The walls of the bathroom are built using the red windows, this time with glass, various medium nougat bricks, and those orange headlights I was waiting to be significant. I can’t say I’m convinced that the use here necessitated them being orange. The combination of brown, medium nougat, dark tan, red, orange, and dark red makes for quite a garish combination. Exchanging the orange headlights for any one of these other colours would have helped significantly, and how nice it would have been to have them in medium nougat or dark red, colours that would have worked well in either of the other models.
The structure is effectively roofed with the dark blue curved slopes and has just enough exposed studs for yet another variety of bird to perch on. The spinning weather apparatus in dark azure is another nice detail.
Under the tree are two smaller plants built primarily in sand green. The teeth plates used on a previous iteration of a bird and as the crocodile’s feet now form a plant reminiscent of a succulent, with a single dark pink blossom. And making excellent use of x4 sand green sausages (6258159 | 33078) is another plant, reminiscent of nothing in particular, but that is of little importance since I now have x4 sand green sausages, plus an extra, which is more than any other set.
And last but not least, the best bird of the bunch, a flamingo.

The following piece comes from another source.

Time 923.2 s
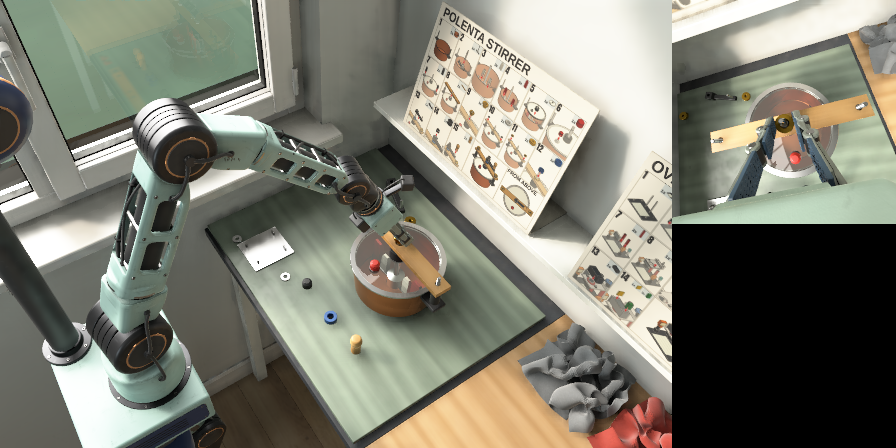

Even though they do actually have two legs, it is a perfect excuse for using only one antenna for the visible leg they perch on while resting. The heart tiles make perfect wings to complement the other dark pink and magenta parts making up the rest of the bird.

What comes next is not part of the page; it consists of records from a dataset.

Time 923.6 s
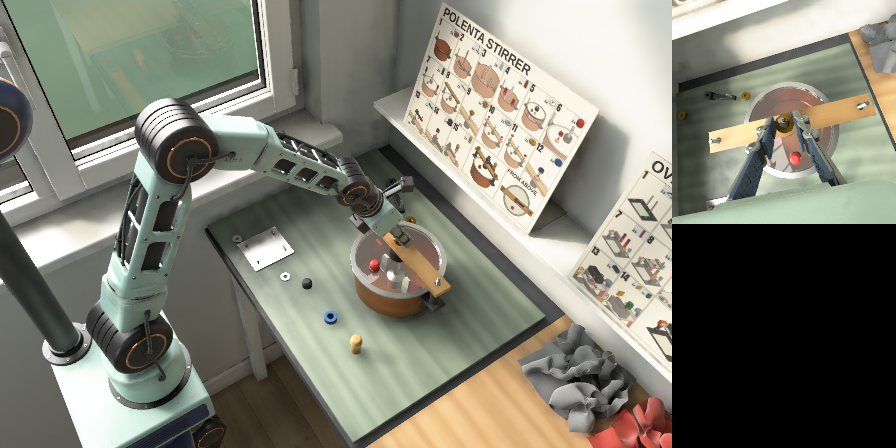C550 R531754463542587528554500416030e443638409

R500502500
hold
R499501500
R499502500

Alice Finch’s alternate build of 31116 Safari Wildlife Tree House
Seeing as this is a Creator set, it seemed only proper to build an alternative, keeping the basic structure of the three models in mind- a structure or vehicle of some kind, an animal, and a bird.
The structure, in this case, is the safari park entrance, featuring the printed tile and the four red windows as the fence, where the child is throwing food pellets to the springbok.
The animal is an attempt at a springbok, which was inspired by the skeletal carcass in the lion model.
I found it extremely challenging to build with the parts available. Even though the colours were a good match, the parts availability made it tough. It turns out there are very few basic plates in the set. And for the third time, I wished for that ball and socket joint so that the head or neck could more freely rotate. The tail is up as a warning to others to beware of the humans in the vicinity.
I also tried to build a different kind of tree. The same brown slopes, cylinders, arches and leaves used in the set are now built upside down. I used the same axle through the middle of the trunk technique to connect the down facing studs of the trunk to the up facing studs of the branches. The sausages are used for the long acacia tree thorns that giraffes skillfully avoid.
And finally, the bird. Since all the other birds seemed to only have one leg, I made sure this one had two. It wasn’t inspired by a particular species, only by an attempt to use the available parts in a different way than in the other birds from the set.
There are a few things that recommend this set as worth getting. The large parts of the builds themselves are not particularly instructive, but there are good parts and enough clever uses in the animals to make it a fun set to build.
There are lots of great little parts in a variety of colours and in enough quantity to be useful. As a group, the birds are probably the most creative use of all these little bits. The birds also offer good prompts for storytelling during play. And lastly, I appreciate the fact that this is a set based somewhere other than Europe or North America, and includes animals that may be common in zoos but are actually native to Africa, the only proper place for a safari.